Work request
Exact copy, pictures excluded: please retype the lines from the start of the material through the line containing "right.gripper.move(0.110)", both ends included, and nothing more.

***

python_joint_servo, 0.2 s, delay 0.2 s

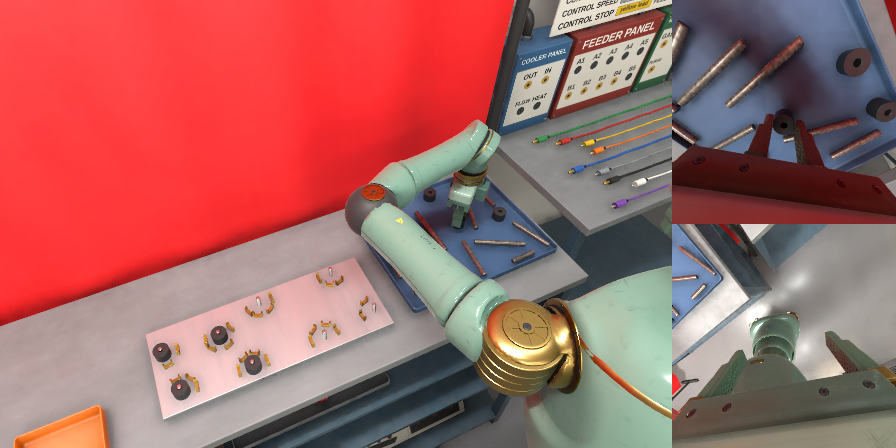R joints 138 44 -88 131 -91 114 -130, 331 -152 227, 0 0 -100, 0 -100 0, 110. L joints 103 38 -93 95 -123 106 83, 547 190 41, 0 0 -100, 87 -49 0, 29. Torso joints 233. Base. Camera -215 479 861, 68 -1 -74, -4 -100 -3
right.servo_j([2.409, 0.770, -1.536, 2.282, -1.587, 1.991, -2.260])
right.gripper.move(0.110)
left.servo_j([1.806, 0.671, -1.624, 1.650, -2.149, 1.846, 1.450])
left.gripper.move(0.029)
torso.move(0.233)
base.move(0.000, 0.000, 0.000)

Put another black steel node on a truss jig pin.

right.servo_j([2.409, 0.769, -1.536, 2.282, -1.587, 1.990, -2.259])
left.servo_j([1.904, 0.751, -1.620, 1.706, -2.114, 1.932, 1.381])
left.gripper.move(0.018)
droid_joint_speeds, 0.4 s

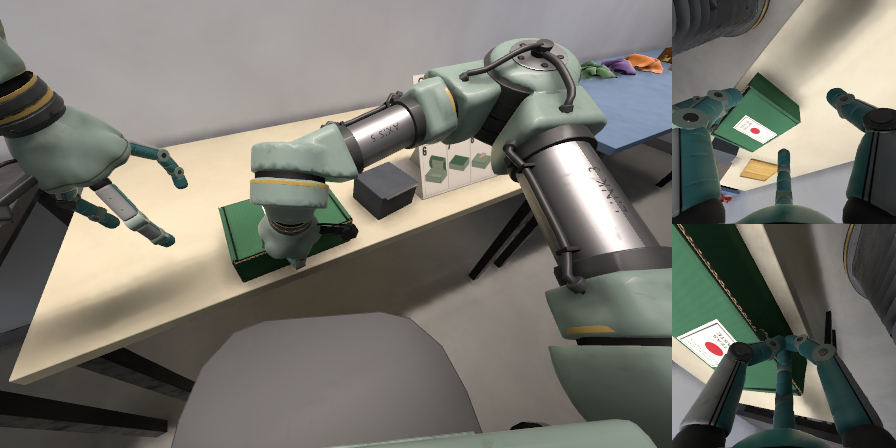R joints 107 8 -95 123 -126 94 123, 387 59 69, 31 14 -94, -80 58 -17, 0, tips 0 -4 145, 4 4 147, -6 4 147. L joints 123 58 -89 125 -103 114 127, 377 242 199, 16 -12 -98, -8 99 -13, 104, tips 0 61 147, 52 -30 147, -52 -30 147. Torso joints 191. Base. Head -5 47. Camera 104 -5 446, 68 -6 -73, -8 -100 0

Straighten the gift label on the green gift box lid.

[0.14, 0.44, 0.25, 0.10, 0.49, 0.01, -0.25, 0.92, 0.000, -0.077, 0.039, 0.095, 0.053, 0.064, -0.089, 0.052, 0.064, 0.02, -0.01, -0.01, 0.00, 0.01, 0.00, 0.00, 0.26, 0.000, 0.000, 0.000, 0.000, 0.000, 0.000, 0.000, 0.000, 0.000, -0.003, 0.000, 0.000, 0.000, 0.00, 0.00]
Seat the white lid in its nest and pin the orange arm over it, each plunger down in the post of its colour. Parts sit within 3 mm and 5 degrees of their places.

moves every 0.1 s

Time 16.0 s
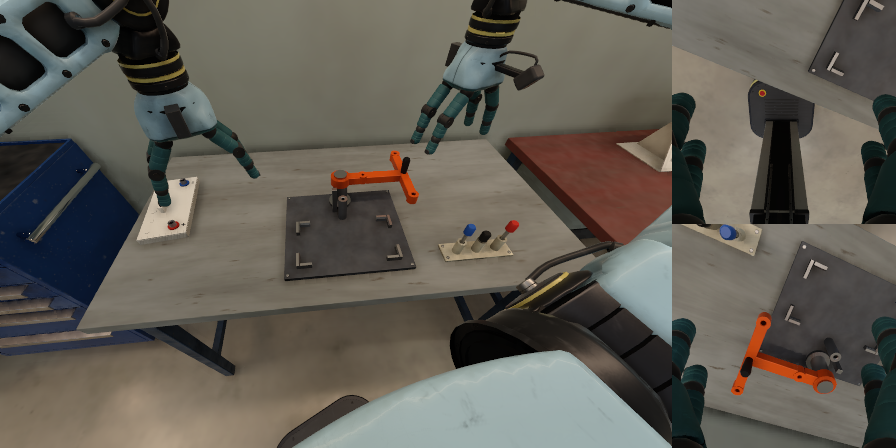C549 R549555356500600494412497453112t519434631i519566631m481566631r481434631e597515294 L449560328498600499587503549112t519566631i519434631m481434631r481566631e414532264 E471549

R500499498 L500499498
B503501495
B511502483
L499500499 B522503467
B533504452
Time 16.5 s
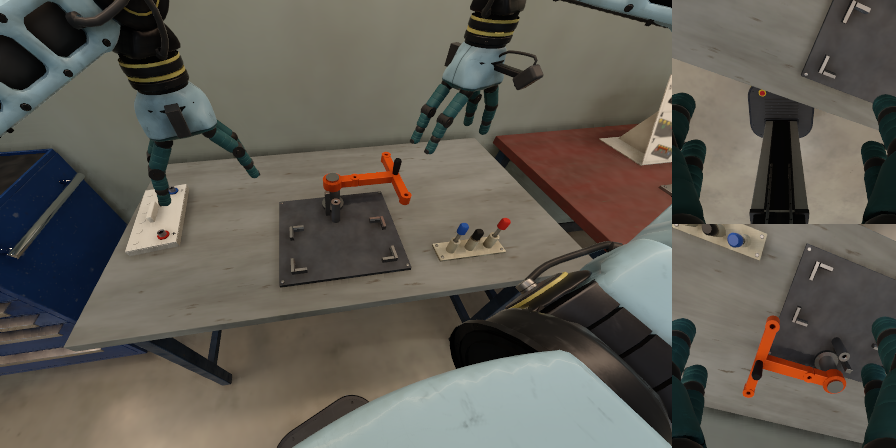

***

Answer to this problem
python_joint_servo, 0.2 s, delay 0.2 s

R joints 138 44 -88 131 -91 114 -130, 331 -152 227, 0 0 -100, 0 -100 0, 110. L joints 103 38 -93 95 -123 106 83, 547 190 41, 0 0 -100, 87 -49 0, 29. Torso joints 233. Base. Camera -215 479 861, 68 -1 -74, -4 -100 -3
right.servo_j([2.409, 0.770, -1.536, 2.282, -1.587, 1.991, -2.260])
right.gripper.move(0.110)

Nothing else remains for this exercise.